Co-Citation Relatives#
Vesugen and Pinealon (EDR) were co-administered in the canonical Vesugen citation (Khavinson 2021; PMID 34071923; Pharmaceuticals)1. The two were given at 400 mcg/kg/day intraperitoneally in 5xFAD mice from 2-4 months of age. The paper reports their combined effect on dendritic spine preservation, with separate in-silico docking predictions for each peptide's binding partners. For most readouts, the individual contribution of KED versus EDR cannot be cleanly separated in the reported data.
Conventional Cardiovascular Prevention Comparison#
For vascular aging and cardiovascular prevention, the standard evidence-based options include:
- Blood-pressure control (ARBs, ACEIs, calcium-channel blockers, thiazides) -- decades of mortality and MACE data
- Statins (atorvastatin, rosuvastatin) -- mortality, MACE, stroke benefit demonstrated
- Aspirin (for secondary prevention; primary prevention debated)
- Lifestyle (exercise, Mediterranean-pattern diet, smoking cessation) -- meta-analytic mortality benefit
- PCSK9 inhibitors for high-risk dyslipidaemia
All of these have multi-decade randomised trial evidence with hard cardiovascular endpoints. Vesugen has a single PubMed-indexed mouse study with a neurological endpoint. The two evidence bases are not on the same scale.
Bottom Line#
Vesugen's closest sequence relatives are Vilon (KE) and Prostamax (KEDP); its closest co-citation relative is Pinealon (EDR). None of these is an FDA-approved drug. For vascular-aging concerns, evidence-based cardiovascular prevention is the appropriate first-line approach.
References#
Related Reading#
- Pinealon overview
- Prostamax overview
- Epitalon overview
- Vilon overview
- Thymalin overview
- Vesugen research base
Footnotes#
-
Khavinson V, Ilina A, Kraskovskaya N, Linkova N, Kolchina N, Mironova E, Erofeev A, Petukhov M. Neuroprotective Effects of Tripeptides -- Epigenetic Regulators in Mouse Model of Alzheimer's Disease. Pharmaceuticals. 2021. PMID: 34071923. DOI: 10.3390/ph14060515. ↩
Frequently Asked Questions About Vesugen
What's the closest Khavinson peptide to Vesugen?

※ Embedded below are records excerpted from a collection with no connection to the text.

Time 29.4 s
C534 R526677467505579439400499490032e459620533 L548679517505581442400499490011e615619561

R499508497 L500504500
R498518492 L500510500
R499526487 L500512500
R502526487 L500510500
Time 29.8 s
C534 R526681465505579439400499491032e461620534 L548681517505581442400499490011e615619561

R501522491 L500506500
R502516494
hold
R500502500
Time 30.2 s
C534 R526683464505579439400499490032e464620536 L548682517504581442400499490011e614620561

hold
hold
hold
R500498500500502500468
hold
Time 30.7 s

Sequence-wise, Vilon (KE) and Prostamax (KEDP) are the closest -- Vilon is the first two residues of Vesugen, and Vesugen is the first three residues of Prostamax. By proposed mechanism and co-citation, Pinealon (EDR) is the closest -- it was co-tested with Vesugen in PMID 34071923.
Should I use Vesugen instead of cardiovascular medication?

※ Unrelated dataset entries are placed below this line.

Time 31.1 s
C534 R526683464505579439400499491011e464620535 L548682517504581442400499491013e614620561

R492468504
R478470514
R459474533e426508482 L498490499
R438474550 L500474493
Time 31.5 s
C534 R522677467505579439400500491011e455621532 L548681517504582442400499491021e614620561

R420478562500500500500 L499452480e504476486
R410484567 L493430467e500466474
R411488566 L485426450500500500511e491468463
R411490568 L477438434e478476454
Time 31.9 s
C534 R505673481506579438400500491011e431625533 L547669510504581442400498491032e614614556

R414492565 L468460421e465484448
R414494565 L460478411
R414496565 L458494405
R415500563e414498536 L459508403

No. Evidence-based cardiovascular therapy (blood-pressure control, statins where indicated, aspirin where indicated, lifestyle modification) has multi-decade randomised trial evidence with hard cardiovascular endpoints (MACE, mortality). Vesugen has a single PubMed-indexed mouse study with a neural endpoint and no human cardiovascular trial data. The two cannot be compared on evidence quality.
Can Vesugen be stacked with Pinealon (EDR)?

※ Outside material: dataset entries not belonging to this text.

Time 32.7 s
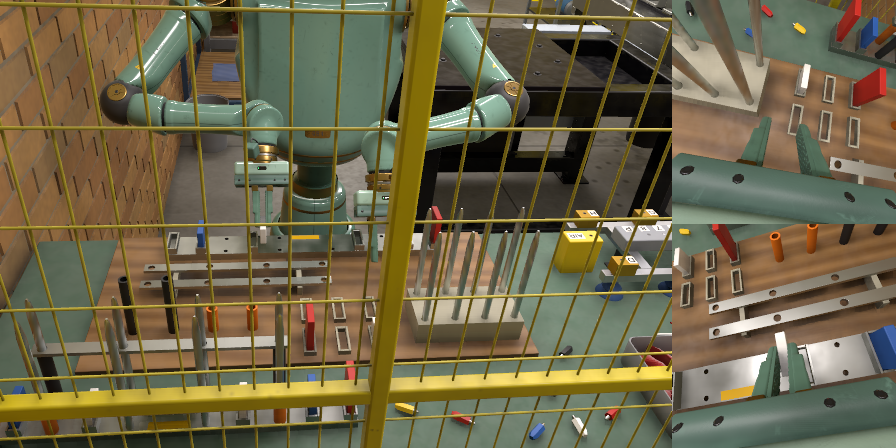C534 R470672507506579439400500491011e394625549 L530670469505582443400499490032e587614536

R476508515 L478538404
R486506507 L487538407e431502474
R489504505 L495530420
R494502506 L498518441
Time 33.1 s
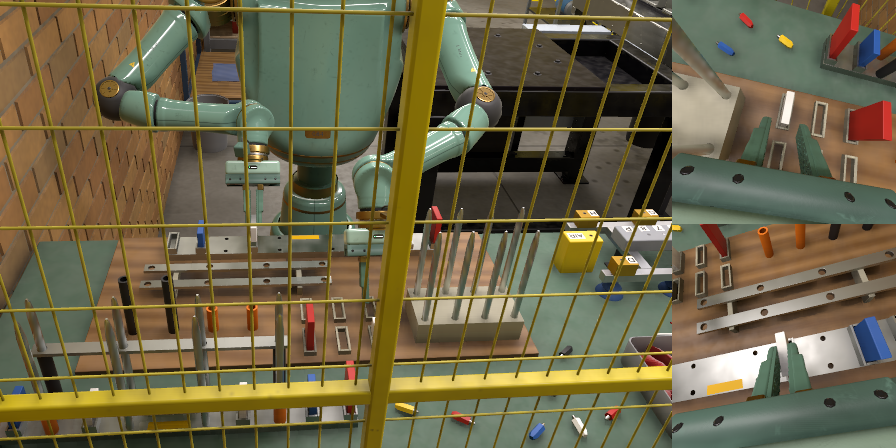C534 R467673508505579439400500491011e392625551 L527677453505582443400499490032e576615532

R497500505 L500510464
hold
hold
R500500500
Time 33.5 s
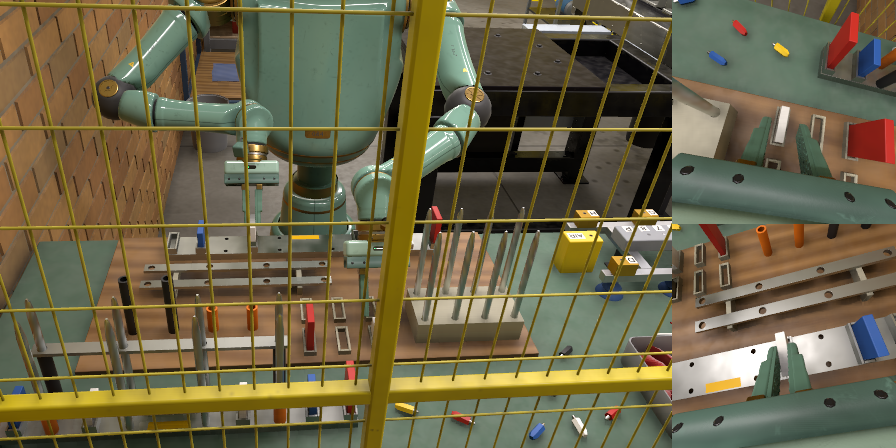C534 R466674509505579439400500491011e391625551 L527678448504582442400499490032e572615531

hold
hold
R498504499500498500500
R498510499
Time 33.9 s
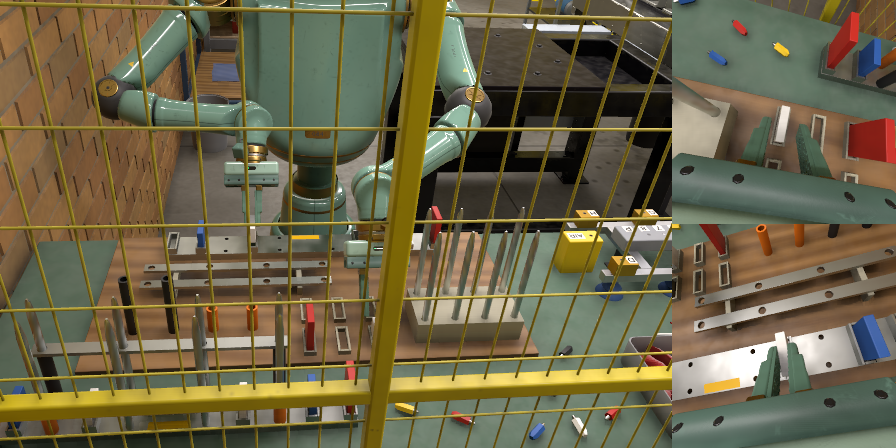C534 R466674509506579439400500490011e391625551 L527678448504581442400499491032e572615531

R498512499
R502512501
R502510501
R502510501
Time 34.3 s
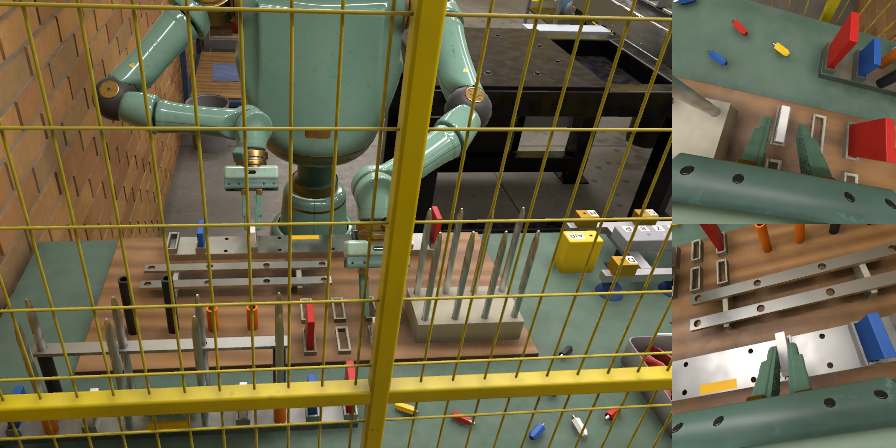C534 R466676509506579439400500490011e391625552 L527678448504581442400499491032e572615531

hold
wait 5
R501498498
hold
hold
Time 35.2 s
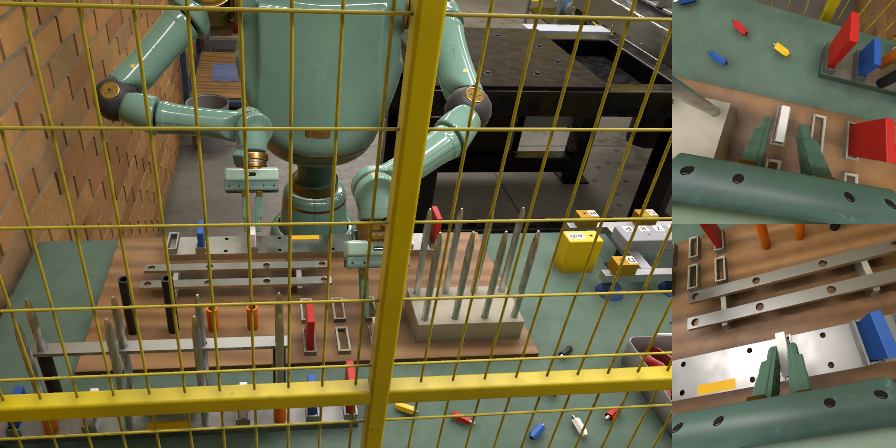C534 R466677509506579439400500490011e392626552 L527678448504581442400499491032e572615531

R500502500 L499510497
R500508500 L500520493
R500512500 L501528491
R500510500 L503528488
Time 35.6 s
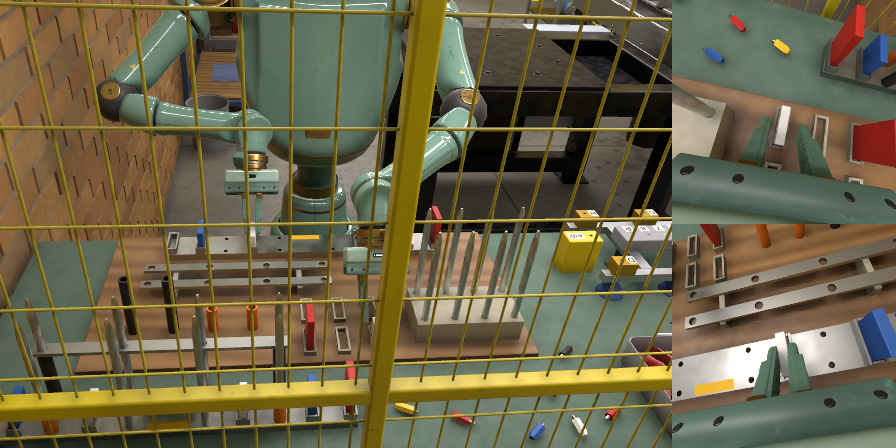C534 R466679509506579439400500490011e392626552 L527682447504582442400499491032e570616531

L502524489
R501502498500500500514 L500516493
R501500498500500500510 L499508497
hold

The PMID 34071923 study explicitly co-administered KED (Vesugen) with EDR (Pinealon) at 400 mcg/kg/day intraperitoneal in mice and reported no acute adverse effects, but did not separate their individual contributions for all endpoints. This is not endorsement of a stack in humans; no human stack safety or efficacy data exist.